A deriva cardiovascular é a subida gradual da sua FC durante uma corrida em ritmo constante, normalmente 10 a 20 bpm em 30 a 60 minutos. É causada pela queda do volume sistólico por desidratação e calor, não por um esforço maior.
A deriva cardiovascular é normal?
Sim, uma deriva moderada é totalmente normal e acontece com quase todo corredor, principalmente nos longos e no calor. Só uma deriva grande num esforço leve merece atenção.
O que faz a FC subir durante o exercício?
As causas principais são a desidratação, que reduz o plasma, e a termorregulação, que desvia sangue para a pele para resfriar. Ambas reduzem o sangue que volta ao coração, que bate mais rápido.
Como meço o desacoplamento aeróbico?
Divida um esforço constante em duas metades iguais e compare a relação saída sobre FC em cada uma. Se a segunda metade for bem menos eficiente, seu desacoplamento é alto. A calculadora desta página faz isso automaticamente.
Qual percentual de desacoplamento aeróbico é bom?
Abaixo de 5% indica boa forma aeróbica, 5 a 10% é moderado, e acima de 10% sugere que você passou do limiar aeróbico ou estava desidratado. Quanto mais baixo, melhor para esforços aeróbicos.
Como posso reduzir a deriva cardiovascular?

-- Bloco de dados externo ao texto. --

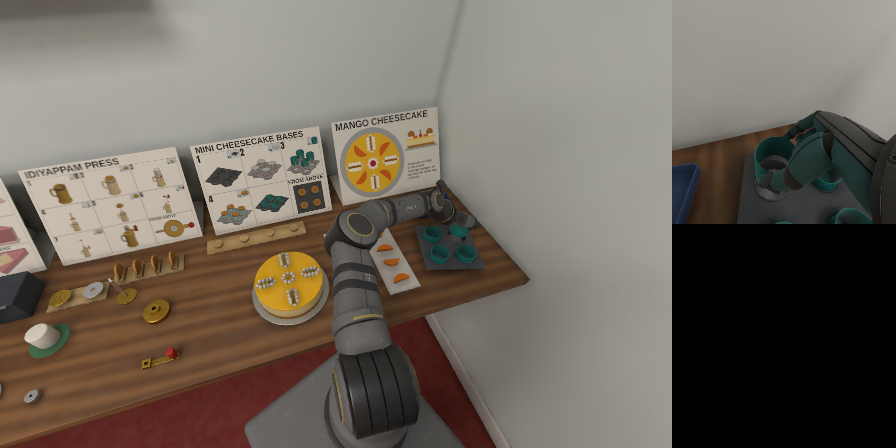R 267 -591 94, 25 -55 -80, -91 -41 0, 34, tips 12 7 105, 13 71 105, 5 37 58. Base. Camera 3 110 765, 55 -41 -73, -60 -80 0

Hidrate-se antes e durante os esforços longos, adicione eletrólitos, construa sua base aeróbica com o tempo, aclimate-se ao calor e gerencie a primeira metade com prudência. Controlar a desidratação dá a melhora mais rápida.
References
- Coyle EF, González-Alonso J (2001). Cardiovascular drift during prolonged exercise: new perspectives. Exercise and Sport Sciences Reviews, 29(2):88-92.
- Montain SJ, Coyle EF (1992). Influence of graded dehydration on hyperthermia and cardiovascular drift during exercise. Journal of Applied Physiology, 73(4):1340-1350.
- Wingo JE et al. (2012). Cardiovascular drift and maximal oxygen uptake during running and cycling in the heat. Medicine & Science in Sports & Exercise, 44(2):232-239.